Si vous avez des ordinateurs, appareils à photo numériques, mais aussi des livres de théologie ou de littérature qui puissent aider à apprendre le français… ils sont toujours les bienvenus…

–     J’avais lancé un appel pour récupérer des ordinateurs et appareils à photo numériques encore utilisables et ne servant plus. Ce sont 7 ordinateurs et 4 appareils à photos qui arriveront par container et permettront à des prêtres, séminaristes, professeurs, associations de développement rural, de travailler. N’hésitez pas à en mettre de côté pour mon prochain voyage (août 2012 ou 2013, ce n’est pas fixé) en veillant à ce qu’ils ne soient pas obsolètes, au moins avec Windows XP et un disque dur de taille au moins égale à 30 Go. Un grand merci aux donateurs.

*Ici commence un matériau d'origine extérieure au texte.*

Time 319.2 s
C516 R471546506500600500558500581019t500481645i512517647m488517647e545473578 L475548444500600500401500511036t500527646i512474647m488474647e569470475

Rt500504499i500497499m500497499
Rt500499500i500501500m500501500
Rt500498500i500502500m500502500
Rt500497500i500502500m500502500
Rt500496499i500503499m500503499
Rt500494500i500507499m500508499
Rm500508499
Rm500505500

–     Vous êtes aussi invités à mettre de côté des livres de théologie, PTP, bibles, dont vous ne vous servez pas et qui pourraient être utiles au séminaire. Il y a aussi besoin de livres divers pour aider des élèves du petit séminaire à apprendre la langue française. Mais il est nécessaire de prendre contact avant en donnant la liste des titres par email pour que nous puissions voir ce qui peut servir et ne pas payer le transport de livres qui ne serviront pas.

De retour à Madagascar

–     Depuis le 18 septembre, je suis de retour à Madagascar avec cette joie profonde évoquée ci-dessus. J’ai été heureux de sentir l’attente des gens de la paroisse malgré mon handicap linguistique si fort et très heureux d’arriver à participer à la rencontre de rentrée de tous les catéchistes et professeurs des écoles catholiques. Là, j’ai été heureux d’apprendre que plusieurs équipes de jeunes s’étaient mises sur pieds dans la dynamique des retraites de Première Communion et de confirmation, commençant à préparer des « théâtres d’Evangile ». Les gens disent aussi leur joie des JMJ organisées à Fianarantsoa autour du 11 septembre pour accueillir les deux délégués de Madrid et qui ont été un moment fort de la vie du diocèse qui va fêter les 140 ans de l’arrivée de l’Evangile à Fianarantsoa le 14 octobre prochain.

Merci…

Ce courrier est l’occasion de remercier tous ceux d’entre vous qui me soutenez dans ma mission par votre accueil, le partage avec vous, votre prière, vos dons, en témoignant de comment vous vivez votre propre mission. Soyez assurés de ma prière et de ma reconnaissance. La joie que j’évoque en commençant ce courrier trouve aussi sa source là. Encore merci.